With the iPad Pro – which goes on sale Wednesday – Apple takes another step to try to better capture the enterprise market. But the specs and software included on the tablet raise one question: Who exactly in the workforce is this device for?
The iPad has, of course, had success in the enterprise before this “Pro” stamped effort, as executives have always loved it for light browsing, and some companies that have employees on their feet much of the day, such as airlines and retailers, buy them in bulk for mobile computing.
But tablet sales have slowed in recent times. IDC said in July that the market is down 7 percent year-over-year, with Apple in particular down 17.9 percent worldwide. Starting with its partnership with IBM last year and including a more recent arrangement with Cisco, Apple appears to hope that a focus on the enterprise might turn around its fortunes in the tablet market.
So is this new premium model enough to reinvigorate the company’s presence in the space? For the enterprise, adopting a new device is all about the use cases, and what exactly those are gets a bit confusing with the iPad Pro, according to Rich Mendis, co-founder of app development platform AnyPresence.
For Mendis, the iPad Pro exists in a quasi-enterprise state in that its hardware, specs and price all point toward a machine that can go up against other enterprise-focused tablets, like the Surface Pro, or even some laptops. But he said Apple has hamstrung the device with its mobile operating system, iOS.
“If you look at what applications content creators actually use in the enterprise, none of those applications run on iOS. Whether you’re on the creative arts side and use things like Photoshop or Illustrator. Or, Apple’s own position is that it’s great for video editing, but the reality is professional video editors use things like Avid Media Pro or full blown Adobe Premiere.”
Mendis further said that even regular office workers who access programs like Microsoft Excel can’t use an iOS tablet to access power user features like macro functions.
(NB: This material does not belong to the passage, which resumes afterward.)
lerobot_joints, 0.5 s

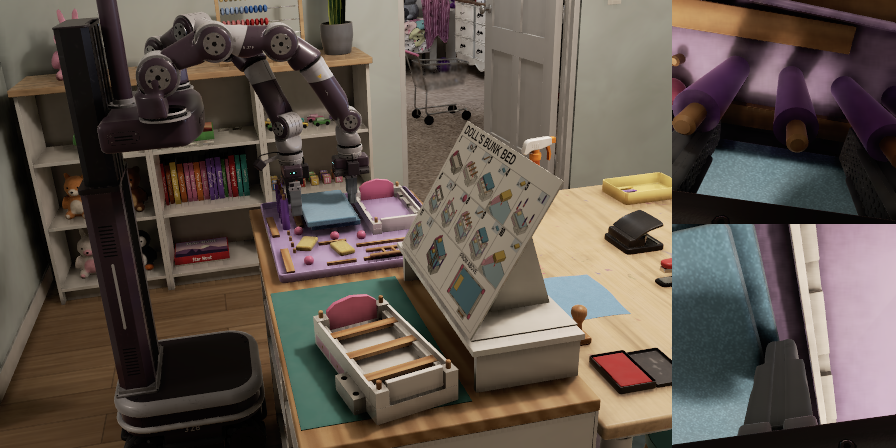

All those apps listed have simplified versions available for iOS, but none with their full version’s capabilities.
That relegates the iPad Pro to a content consumption device, a status it will retain unless Apple brings the fuller OSX to the device or vendors start to create special full versions of iOS apps, the latter of which is uncertain.
“If it looks like a laptop, and smells like a laptop, it is a laptop – in terms of functionality – and therefore it’s targeting serious content creators that require it to run serious apps, which it can’t,” Mendis said.
All that adds up to a confusing device for both experts and the market at large. Even Apple itself has offered mixed messages in the lead up to the device’s release about who exactly it’s targeting.
Apple CEO Tim Cook in an interview with The Telegraph said the peripherals and the digital pencil lead to use cases for creatives. Meanwhile, Eddy Cue, an Apple senior vice president, told CNN Money he thinks of the device as more for consumers of media rather than creators.
Still, one expert, FBR & Co. analyst Daniel Ives, told AppleInsider he sees an upside for the new tablet.
Apple has long relied on introducing new product models to boost revenue. Ives said that he thinks the iPad Pro will sell enough based primarily on it being the first Apple product focused on the workplace to see the iPad category jolt from 10 percent of the company’s total revenue to 15 percent.
The introduction of this new member of the iPad family will certainly attract some new business based on brand alone. For Apple, a “Pro” model aimed at the enterprise may have felt like the most natural evolution of the tablet and it may hope that design novelty – at least to its own product set – will carry the day.
After a few weeks, we’ll be able to see how and how often those pros use the iPad Pro for real work.